Reliable and environmentally friendly power plants shall ensure the supply of electricity.
At its test facilities in Cologne, DLR is working with industrial partners to further develop technology for hydrogen power plants.
Infrastructure for research into and testing of critical power plant components.
Focus: Energy, climate, hydrogen
The German Federal Government has declared that its aim for the energy transition is to halt the use of fossil fuels by 2050. Gas-fired power are important for facilitating the move from fossil fuels to renewable sources of energy. This is due to their flexibility and the possibility of powering their gas turbines with hydrogen, rather than with natural gas. The German Aerospace Center (Deutsches Zentrum für Luft- und Raumfahrt; DLR) is now working with industry partners at its test facilities in Cologne to develop the technology required to achieve this goal.
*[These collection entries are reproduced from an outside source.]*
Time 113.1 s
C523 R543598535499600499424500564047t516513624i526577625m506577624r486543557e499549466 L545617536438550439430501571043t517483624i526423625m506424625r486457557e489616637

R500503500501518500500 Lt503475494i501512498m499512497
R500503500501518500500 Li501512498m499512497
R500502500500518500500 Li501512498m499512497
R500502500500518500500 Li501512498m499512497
The Federal Government’s decision to phase out the generation of electricity from nuclear power and coal (decarbonisation) has led to an emerging need to find ways of compensating for this reduced capacity. With this in mind, reliable, environmentally friendly power plants are to be built that ensure a continuous supply of power even in times of low wind and little sunlight. Gas-fired or gas- and steam-fired power plants are particularly well suited to this purpose, as they can cover the increasing energy demand in an efficient and environmentally friendly way at any moment, and over long periods of time. Hydrogen is particularly important as a source of energy, as acknowledged, for instance, in the National Hydrogen Strategy. DLR has many years of interdisciplinary experience in hydrogen research, covering the entire process chain from carbon dioxide-free production to application.
The necessary infrastructure
With its High Pressure Combustion Chamber Test Stand 2 (HBK 2), DLR has modernised one of its most versatile large-scale test facilities in order to develop future power plant technology for hydrogen applications. The facility now has an efficient air supply and a modern hydrogen plant, completed in 2012 with partial support from funding measures in the German state of North Rhine-Westphalia. HBK2 is a unique facility for the research and testing of critical power plant components for generating power without emitting carbon dioxide.
An innovative combustion system using hydrogen developed by the US company Power Systems Mfg (PSM) was tested in HBK2 in a pilot application. The DLR Institute of Propulsion Technology provided the testing infrastructure and a laser-optic diagnostic system, which was developed in-house. This made it possible to visualise the processes that take place during hydrogen combustion in a gas turbine combustion chamber, under real pressure and temperature conditions, for the very first time. As a result, the complex interrelationships can be analysed more effectively, and technology can be developed to prepare for series production.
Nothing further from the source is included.